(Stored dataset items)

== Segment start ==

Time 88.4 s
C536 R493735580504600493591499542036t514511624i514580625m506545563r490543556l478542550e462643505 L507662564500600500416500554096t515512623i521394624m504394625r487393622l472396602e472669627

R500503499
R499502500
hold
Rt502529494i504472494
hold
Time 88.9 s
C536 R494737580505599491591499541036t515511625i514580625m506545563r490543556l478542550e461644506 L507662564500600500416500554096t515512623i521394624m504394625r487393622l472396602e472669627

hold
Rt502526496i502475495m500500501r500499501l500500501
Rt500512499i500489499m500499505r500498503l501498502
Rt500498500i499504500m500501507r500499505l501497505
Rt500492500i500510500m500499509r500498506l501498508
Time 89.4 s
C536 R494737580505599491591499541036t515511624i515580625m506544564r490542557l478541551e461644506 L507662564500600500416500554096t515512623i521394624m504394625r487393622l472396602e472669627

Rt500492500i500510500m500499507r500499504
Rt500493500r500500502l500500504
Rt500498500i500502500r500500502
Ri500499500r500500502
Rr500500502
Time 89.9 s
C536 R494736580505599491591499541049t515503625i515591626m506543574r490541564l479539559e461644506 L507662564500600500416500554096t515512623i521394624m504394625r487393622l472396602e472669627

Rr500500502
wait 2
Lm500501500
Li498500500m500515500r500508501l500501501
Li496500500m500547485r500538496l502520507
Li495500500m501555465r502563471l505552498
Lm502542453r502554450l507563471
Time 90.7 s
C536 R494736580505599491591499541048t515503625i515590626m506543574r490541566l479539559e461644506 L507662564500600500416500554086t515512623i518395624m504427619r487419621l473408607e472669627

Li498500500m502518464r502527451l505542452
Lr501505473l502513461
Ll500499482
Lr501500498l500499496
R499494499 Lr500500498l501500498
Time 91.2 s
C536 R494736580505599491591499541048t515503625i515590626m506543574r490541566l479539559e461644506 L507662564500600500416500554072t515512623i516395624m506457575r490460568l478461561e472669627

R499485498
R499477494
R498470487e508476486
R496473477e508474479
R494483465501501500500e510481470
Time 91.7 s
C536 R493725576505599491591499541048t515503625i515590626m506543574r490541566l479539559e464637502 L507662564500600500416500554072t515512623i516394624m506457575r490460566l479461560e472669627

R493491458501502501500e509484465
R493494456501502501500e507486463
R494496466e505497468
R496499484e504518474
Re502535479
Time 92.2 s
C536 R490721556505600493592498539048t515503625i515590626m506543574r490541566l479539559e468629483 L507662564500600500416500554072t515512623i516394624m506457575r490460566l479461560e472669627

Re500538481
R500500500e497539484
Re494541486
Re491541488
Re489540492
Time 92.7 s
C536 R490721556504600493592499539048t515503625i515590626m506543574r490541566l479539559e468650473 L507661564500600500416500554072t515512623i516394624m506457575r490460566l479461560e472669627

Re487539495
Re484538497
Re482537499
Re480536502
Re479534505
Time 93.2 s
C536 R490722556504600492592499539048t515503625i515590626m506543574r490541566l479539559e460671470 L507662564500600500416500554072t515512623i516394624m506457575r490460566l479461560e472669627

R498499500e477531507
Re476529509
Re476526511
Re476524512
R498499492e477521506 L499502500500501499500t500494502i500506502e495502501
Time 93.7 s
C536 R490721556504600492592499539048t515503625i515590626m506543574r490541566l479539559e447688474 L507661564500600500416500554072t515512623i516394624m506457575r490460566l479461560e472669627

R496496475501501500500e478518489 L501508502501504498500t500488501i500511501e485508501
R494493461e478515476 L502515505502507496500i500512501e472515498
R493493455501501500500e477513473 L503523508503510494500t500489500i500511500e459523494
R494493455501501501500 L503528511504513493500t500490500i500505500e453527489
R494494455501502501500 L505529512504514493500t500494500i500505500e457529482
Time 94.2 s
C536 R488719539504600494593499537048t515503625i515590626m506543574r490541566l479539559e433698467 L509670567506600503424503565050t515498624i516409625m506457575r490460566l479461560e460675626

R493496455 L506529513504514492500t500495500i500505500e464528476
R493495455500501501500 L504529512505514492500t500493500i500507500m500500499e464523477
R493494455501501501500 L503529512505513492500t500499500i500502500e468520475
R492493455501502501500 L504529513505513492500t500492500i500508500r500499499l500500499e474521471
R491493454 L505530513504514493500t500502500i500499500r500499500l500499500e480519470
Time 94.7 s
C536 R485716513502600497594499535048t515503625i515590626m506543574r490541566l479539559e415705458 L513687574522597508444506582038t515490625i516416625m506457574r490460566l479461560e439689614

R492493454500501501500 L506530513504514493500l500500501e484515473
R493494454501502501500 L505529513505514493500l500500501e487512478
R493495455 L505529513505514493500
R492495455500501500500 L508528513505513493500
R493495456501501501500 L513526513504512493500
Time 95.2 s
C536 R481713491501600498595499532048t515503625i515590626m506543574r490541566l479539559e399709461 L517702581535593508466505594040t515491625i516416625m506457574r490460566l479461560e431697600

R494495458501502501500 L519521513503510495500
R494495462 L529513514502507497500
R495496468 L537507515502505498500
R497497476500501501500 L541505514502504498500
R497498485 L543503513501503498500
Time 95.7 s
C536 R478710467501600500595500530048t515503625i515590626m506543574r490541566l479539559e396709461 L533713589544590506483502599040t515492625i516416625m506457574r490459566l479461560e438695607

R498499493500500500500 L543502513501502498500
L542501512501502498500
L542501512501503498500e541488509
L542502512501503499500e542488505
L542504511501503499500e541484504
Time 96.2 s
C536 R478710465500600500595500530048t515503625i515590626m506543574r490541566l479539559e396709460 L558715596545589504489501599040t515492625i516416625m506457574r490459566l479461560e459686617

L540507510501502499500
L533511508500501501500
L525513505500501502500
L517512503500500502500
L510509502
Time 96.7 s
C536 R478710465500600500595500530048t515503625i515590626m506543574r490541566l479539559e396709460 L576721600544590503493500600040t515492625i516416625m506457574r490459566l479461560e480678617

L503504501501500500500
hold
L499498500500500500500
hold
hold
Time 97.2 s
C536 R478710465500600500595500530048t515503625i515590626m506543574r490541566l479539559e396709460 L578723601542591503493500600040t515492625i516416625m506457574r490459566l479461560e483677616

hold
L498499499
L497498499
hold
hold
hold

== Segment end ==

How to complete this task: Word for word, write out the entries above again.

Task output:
Time 88.4 s
C536 R493735580504600493591499542036t514511624i514580625m506545563r490543556l478542550e462643505 L507662564500600500416500554096t515512623i521394624m504394625r487393622l472396602e472669627

R500503499
R499502500
hold
Rt502529494i504472494
hold
Time 88.9 s
C536 R494737580505599491591499541036t515511625i514580625m506545563r490543556l478542550e461644506 L507662564500600500416500554096t515512623i521394624m504394625r487393622l472396602e472669627

hold
Rt502526496i502475495m500500501r500499501l500500501
Rt500512499i500489499m500499505r500498503l501498502
Rt500498500i499504500m500501507r500499505l501497505
Rt500492500i500510500m500499509r500498506l501498508
Time 89.4 s
C536 R494737580505599491591499541036t515511624i515580625m506544564r490542557l478541551e461644506 L507662564500600500416500554096t515512623i521394624m504394625r487393622l472396602e472669627

Rt500492500i500510500m500499507r500499504
Rt500493500r500500502l500500504
Rt500498500i500502500r500500502
Ri500499500r500500502
Rr500500502
Time 89.9 s
C536 R494736580505599491591499541049t515503625i515591626m506543574r490541564l479539559e461644506 L507662564500600500416500554096t515512623i521394624m504394625r487393622l472396602e472669627

Rr500500502
wait 2
Lm500501500
Li498500500m500515500r500508501l500501501
Li496500500m500547485r500538496l502520507
Li495500500m501555465r502563471l505552498
Lm502542453r502554450l507563471
Time 90.7 s
C536 R494736580505599491591499541048t515503625i515590626m506543574r490541566l479539559e461644506 L507662564500600500416500554086t515512623i518395624m504427619r487419621l473408607e472669627

Li498500500m502518464r502527451l505542452
Lr501505473l502513461
Ll500499482
Lr501500498l500499496
R499494499 Lr500500498l501500498
Time 91.2 s
C536 R494736580505599491591499541048t515503625i515590626m506543574r490541566l479539559e461644506 L507662564500600500416500554072t515512623i516395624m506457575r490460568l478461561e472669627

R499485498
R499477494
R498470487e508476486
R496473477e508474479
R494483465501501500500e510481470
Time 91.7 s
C536 R493725576505599491591499541048t515503625i515590626m506543574r490541566l479539559e464637502 L507662564500600500416500554072t515512623i516394624m506457575r490460566l479461560e472669627

R493491458501502501500e509484465
R493494456501502501500e507486463
R494496466e505497468
R496499484e504518474
Re502535479
Time 92.2 s
C536 R490721556505600493592498539048t515503625i515590626m506543574r490541566l479539559e468629483 L507662564500600500416500554072t515512623i516394624m506457575r490460566l479461560e472669627

Re500538481
R500500500e497539484
Re494541486
Re491541488
Re489540492
Time 92.7 s
C536 R490721556504600493592499539048t515503625i515590626m506543574r490541566l479539559e468650473 L507661564500600500416500554072t515512623i516394624m506457575r490460566l479461560e472669627

Re487539495
Re484538497
Re482537499
Re480536502
Re479534505
Time 93.2 s
C536 R490722556504600492592499539048t515503625i515590626m506543574r490541566l479539559e460671470 L507662564500600500416500554072t515512623i516394624m506457575r490460566l479461560e472669627

R498499500e477531507
Re476529509
Re476526511
Re476524512
R498499492e477521506 L499502500500501499500t500494502i500506502e495502501
Time 93.7 s
C536 R490721556504600492592499539048t515503625i515590626m506543574r490541566l479539559e447688474 L507661564500600500416500554072t515512623i516394624m506457575r490460566l479461560e472669627

R496496475501501500500e478518489 L501508502501504498500t500488501i500511501e485508501
R494493461e478515476 L502515505502507496500i500512501e472515498
R493493455501501500500e477513473 L503523508503510494500t500489500i500511500e459523494
R494493455501501501500 L503528511504513493500t500490500i500505500e453527489
R494494455501502501500 L505529512504514493500t500494500i500505500e457529482
Time 94.2 s
C536 R488719539504600494593499537048t515503625i515590626m506543574r490541566l479539559e433698467 L509670567506600503424503565050t515498624i516409625m506457575r490460566l479461560e460675626

R493496455 L506529513504514492500t500495500i500505500e464528476
R493495455500501501500 L504529512505514492500t500493500i500507500m500500499e464523477
R493494455501501501500 L503529512505513492500t500499500i500502500e468520475
R492493455501502501500 L504529513505513492500t500492500i500508500r500499499l500500499e474521471
R491493454 L505530513504514493500t500502500i500499500r500499500l500499500e480519470
Time 94.7 s
C536 R485716513502600497594499535048t515503625i515590626m506543574r490541566l479539559e415705458 L513687574522597508444506582038t515490625i516416625m506457574r490460566l479461560e439689614

R492493454500501501500 L506530513504514493500l500500501e484515473
R493494454501502501500 L505529513505514493500l500500501e487512478
R493495455 L505529513505514493500
R492495455500501500500 L508528513505513493500
R493495456501501501500 L513526513504512493500
Time 95.2 s
C536 R481713491501600498595499532048t515503625i515590626m506543574r490541566l479539559e399709461 L517702581535593508466505594040t515491625i516416625m506457574r490460566l479461560e431697600

R494495458501502501500 L519521513503510495500
R494495462 L529513514502507497500
R495496468 L537507515502505498500
R497497476500501501500 L541505514502504498500
R497498485 L543503513501503498500
Time 95.7 s
C536 R478710467501600500595500530048t515503625i515590626m506543574r490541566l479539559e396709461 L533713589544590506483502599040t515492625i516416625m506457574r490459566l479461560e438695607

R498499493500500500500 L543502513501502498500
L542501512501502498500
L542501512501503498500e541488509
L542502512501503499500e542488505
L542504511501503499500e541484504
Time 96.2 s
C536 R478710465500600500595500530048t515503625i515590626m506543574r490541566l479539559e396709460 L558715596545589504489501599040t515492625i516416625m506457574r490459566l479461560e459686617

L540507510501502499500
L533511508500501501500
L525513505500501502500
L517512503500500502500
L510509502
Time 96.7 s
C536 R478710465500600500595500530048t515503625i515590626m506543574r490541566l479539559e396709460 L576721600544590503493500600040t515492625i516416625m506457574r490459566l479461560e480678617

L503504501501500500500
hold
L499498500500500500500
hold
hold
Time 97.2 s
C536 R478710465500600500595500530048t515503625i515590626m506543574r490541566l479539559e396709460 L578723601542591503493500600040t515492625i516416625m506457574r490459566l479461560e483677616

hold
L498499499
L497498499
hold
hold
hold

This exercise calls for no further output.